腕を組みその上にちょっと横にした頭を預けて、目を瞑ってはいるが眉間に皺が寄っている。
『うそ〜っ、新一が下ぁ〜?』
『うそやぁ〜、平次が上や〜ッ!』素直な乙女たちは、それぞれの感想を同時に素直に述べる。そして再びお互いに顔を見合わせる。
『ここはひとつ…』
『暖かい目で…』そんなことを思いながら二人は肯くと、一歩一歩と後ろに後退する。
『がんばりやぁ〜平次。工藤新一相手にこのパターンは奇跡や。絶対下や思っとったけど、やれば出来るやん。あんたも男やったわ、うんうん』
和葉はそんなことを考えつつ、拳をぎゅっと握り締めてガッツポーズをとりながら下がって行く。
『…新一。オレ様で自身家なあなたが下なんて…よっぽど服部くんが好きなのね…素直におめでとうって祝福するわ…』
蘭は蘭でそんなことを考えていた。
しかし「性」…いやいや「青少年の禁断の愛!を暖かく見つける」という、蘭と和葉のそんな配慮も、町一番の傍若無人女子高生の女王様にかかればひとたまりも無しとなる。
「な〜にやってんのよ、二人とも!」
『そ、園子!しぃ〜〜〜!』
慌てて園子を止めようとしても、止まるはずは当然無い。
ジタバタな動きをする二人を不思議そうな顔で見つめるが、聞こえて来る新一の悩ましい声に好奇心をあっさりそそられると、有無を言わさず部屋に入り込んだ。
『わぁ〜〜っ!園子ぉぉぉ!!』
超慌てふためいき後を追おうとして、やはり手前で体が止まる。
「何してるのよ〜工藤」
園子の大声にやはりと言う思いがする…。
『あかんでぇ〜平次…』
『ごめん新一、止められなくって、邪魔をしちゃって』
今度もそれぞれに勝手な事を考えながら、祈るような気持ちでそっと居間の中を覗く。
「やっだ〜、じじくさぁ〜」
『えっ?じじ?』
『くさ?』
二人は顔を見合すと、そっと中に入って行く。
そして中で見たものは…。
うつ伏せになって寝ている新一の足の裏の上に壁側を向いて乗り、「ふみふみ」と足裏マッサージをしている平次だった。
「うるせ〜ぞ、園子!これもそれも、昨日のお前らの買い物に突き合わさせられた所為だろうに」
「あら、同じ時間歩いたのは私たちも一緒じゃない。ちょっと鍛え方が足りないんじゃないの?工藤新一とあろう者がさ」
「歩いた距離は一緒でも、持たされた荷物の量はダンチだろうに」
「当然でしょ。高校生で、彼氏以外の男の使い道なんてそんなモンしかないんだから」
「お前なぁ、俺たちを何だと思っていやがるんだぁ?」
終わりの無さそうな新一と園子の会話を正面で見ながら、想像力が豊か過ぎた乙女二人は、乾いた笑いを発していた。

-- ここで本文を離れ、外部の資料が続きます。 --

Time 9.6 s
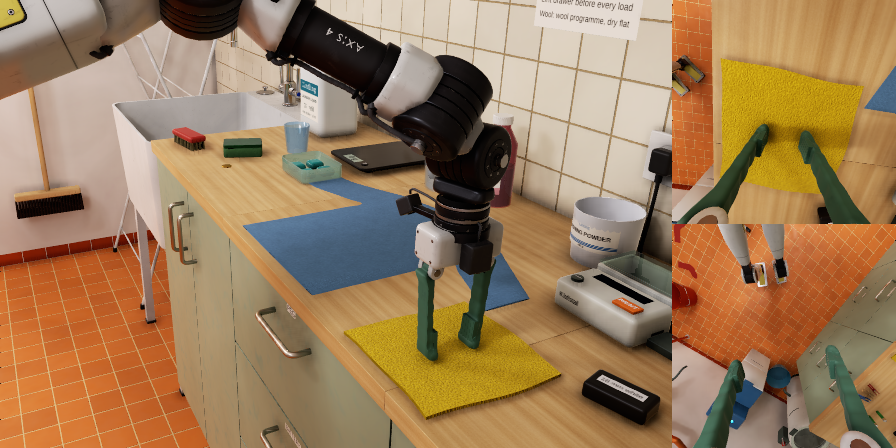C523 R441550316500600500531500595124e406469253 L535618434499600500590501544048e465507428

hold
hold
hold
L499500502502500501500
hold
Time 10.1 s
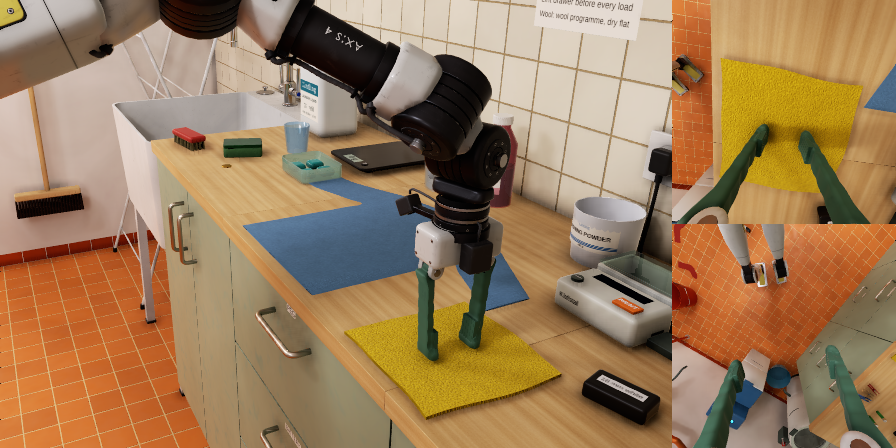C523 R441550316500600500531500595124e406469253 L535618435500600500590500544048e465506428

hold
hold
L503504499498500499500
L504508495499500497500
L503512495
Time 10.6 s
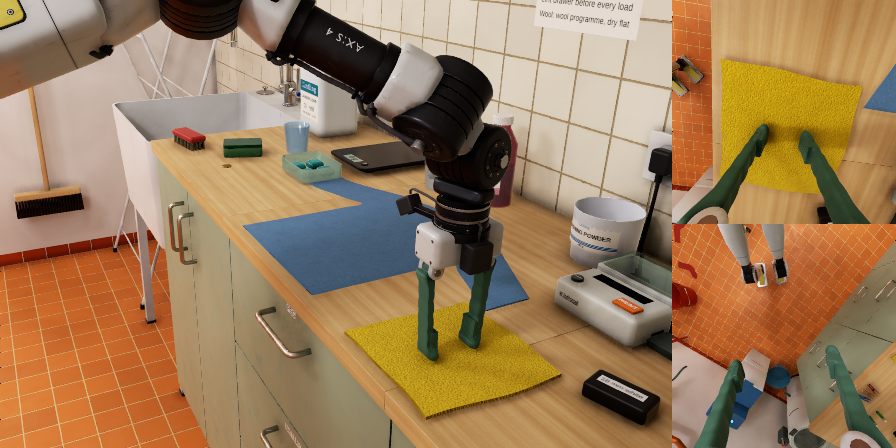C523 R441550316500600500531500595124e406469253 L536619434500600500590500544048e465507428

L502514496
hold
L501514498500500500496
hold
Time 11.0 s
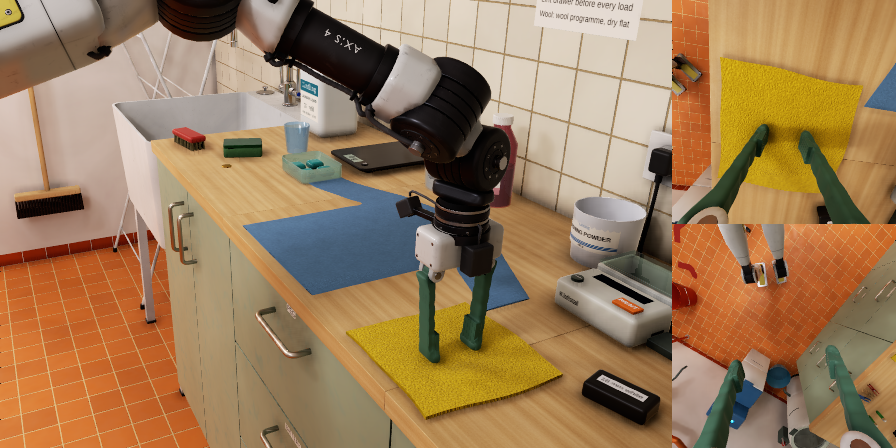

何時の世でも、乙女の想像の扉は異次元世界に常に繋がっているのである。
The End...
2001/11/11 脱稿
クリスマスを前ににしな的で無い(笑)落ち有りの話を
書いてみました。本来はこんな感じのドタバタ(?)もの
が実は好きなんです(^-^)/ まぁ、ありがちな話でしたが…。
H!の濃いのも楽しいけれど、たまにはこんなのもいかがで
しょう?気に入っていただけると嬉しいけど…。